A major new security vulnerability known as Heartbleed was disclosed on Monday with potentially severe implications for the entire Web as well as other applications that use the OpenSSL software such as encrypted email. The bug can read 64 kilobytes of a server’s memory, where sensitive user data is stored, including private data such as usernames, passwords, credit card numbers, and the servers private security certificates, which are also known as SSL keys. According to some estimates, 66% of all web server software on the internet is vulnerable, and some estimate that one-third of the 66% may be vulnerable. Most large websites, such as facebook.com, yahoo.com, okcupid.com, and some of the larger bitcoin trading websites have been patched as of today. Gmail, which uses Perfect Forward Secrecy, is not vulnerable, but this is by far the exception to the rule.

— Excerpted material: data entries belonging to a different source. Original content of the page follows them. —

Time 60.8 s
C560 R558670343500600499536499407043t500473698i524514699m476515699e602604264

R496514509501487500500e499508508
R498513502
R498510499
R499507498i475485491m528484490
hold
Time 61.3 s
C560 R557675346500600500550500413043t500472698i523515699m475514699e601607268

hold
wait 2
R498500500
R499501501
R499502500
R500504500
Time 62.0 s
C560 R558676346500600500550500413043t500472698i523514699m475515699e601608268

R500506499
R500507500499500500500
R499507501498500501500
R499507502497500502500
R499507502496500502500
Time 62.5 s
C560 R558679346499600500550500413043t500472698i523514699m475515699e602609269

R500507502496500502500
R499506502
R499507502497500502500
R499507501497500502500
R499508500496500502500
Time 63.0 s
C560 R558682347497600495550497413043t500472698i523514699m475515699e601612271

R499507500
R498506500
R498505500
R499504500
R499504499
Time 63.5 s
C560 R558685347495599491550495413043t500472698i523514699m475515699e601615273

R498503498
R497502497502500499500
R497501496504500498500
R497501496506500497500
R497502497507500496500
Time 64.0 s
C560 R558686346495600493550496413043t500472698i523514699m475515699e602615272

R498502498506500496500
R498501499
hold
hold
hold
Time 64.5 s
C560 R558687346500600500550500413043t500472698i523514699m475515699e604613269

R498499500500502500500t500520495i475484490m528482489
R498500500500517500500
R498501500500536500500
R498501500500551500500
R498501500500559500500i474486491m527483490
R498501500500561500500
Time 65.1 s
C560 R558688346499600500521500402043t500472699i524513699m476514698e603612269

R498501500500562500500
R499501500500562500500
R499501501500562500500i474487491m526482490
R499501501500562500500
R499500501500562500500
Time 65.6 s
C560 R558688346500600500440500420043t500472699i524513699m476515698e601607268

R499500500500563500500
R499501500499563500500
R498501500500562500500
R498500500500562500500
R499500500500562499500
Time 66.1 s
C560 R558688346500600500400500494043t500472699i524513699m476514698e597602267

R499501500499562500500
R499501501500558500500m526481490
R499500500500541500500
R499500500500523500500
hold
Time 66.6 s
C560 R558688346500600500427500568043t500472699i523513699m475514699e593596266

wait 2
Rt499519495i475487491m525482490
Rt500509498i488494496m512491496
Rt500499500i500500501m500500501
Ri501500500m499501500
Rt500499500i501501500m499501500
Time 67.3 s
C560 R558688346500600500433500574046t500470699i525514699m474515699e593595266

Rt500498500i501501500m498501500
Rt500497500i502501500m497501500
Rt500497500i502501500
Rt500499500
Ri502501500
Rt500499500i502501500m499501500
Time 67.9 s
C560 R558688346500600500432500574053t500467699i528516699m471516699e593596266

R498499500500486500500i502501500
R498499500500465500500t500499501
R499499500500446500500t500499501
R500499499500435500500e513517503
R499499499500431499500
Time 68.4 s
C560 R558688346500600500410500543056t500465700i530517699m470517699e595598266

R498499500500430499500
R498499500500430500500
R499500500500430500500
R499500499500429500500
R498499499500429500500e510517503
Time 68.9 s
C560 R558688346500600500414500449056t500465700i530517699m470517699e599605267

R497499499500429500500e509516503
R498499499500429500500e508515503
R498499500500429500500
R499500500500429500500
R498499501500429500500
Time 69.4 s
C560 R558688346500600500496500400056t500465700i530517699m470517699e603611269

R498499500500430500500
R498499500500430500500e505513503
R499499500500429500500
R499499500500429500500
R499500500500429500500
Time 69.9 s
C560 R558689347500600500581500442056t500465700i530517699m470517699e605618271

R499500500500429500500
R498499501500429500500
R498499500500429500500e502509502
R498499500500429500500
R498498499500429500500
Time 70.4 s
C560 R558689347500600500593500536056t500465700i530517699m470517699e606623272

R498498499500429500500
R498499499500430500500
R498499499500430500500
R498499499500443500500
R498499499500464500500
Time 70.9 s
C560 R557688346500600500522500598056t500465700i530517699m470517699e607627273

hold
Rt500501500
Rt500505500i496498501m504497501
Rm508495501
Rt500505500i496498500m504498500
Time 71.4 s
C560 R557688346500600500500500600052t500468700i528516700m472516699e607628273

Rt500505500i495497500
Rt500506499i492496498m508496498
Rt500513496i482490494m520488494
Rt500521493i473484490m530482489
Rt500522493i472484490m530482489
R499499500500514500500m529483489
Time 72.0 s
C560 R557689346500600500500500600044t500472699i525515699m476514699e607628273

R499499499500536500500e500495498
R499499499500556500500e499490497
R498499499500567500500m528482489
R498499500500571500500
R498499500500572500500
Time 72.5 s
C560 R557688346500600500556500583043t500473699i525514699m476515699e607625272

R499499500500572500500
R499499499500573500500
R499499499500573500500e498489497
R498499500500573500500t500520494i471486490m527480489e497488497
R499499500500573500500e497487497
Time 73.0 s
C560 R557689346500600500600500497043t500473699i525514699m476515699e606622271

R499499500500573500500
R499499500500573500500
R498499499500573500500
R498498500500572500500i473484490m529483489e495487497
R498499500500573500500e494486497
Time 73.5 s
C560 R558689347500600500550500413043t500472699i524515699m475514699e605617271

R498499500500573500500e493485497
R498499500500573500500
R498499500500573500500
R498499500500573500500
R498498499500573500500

Experts are recommending changing banking passwords as well as online bill payment websites, paypal, and any other website where financial transactions are conducted, such investment and stock sites.

The vulnerability does not set off standard server alarms, and there’s no way to tell if a server has been breached. If a server’s keys have been read by hackers from the server, then all previous communications that have been sent over the internet, and all future communications until the server does not purchase a new SSL key after the vulnerability has been patched, can be easily decrypted, if they hackers or a dubious ISP has recorded this data.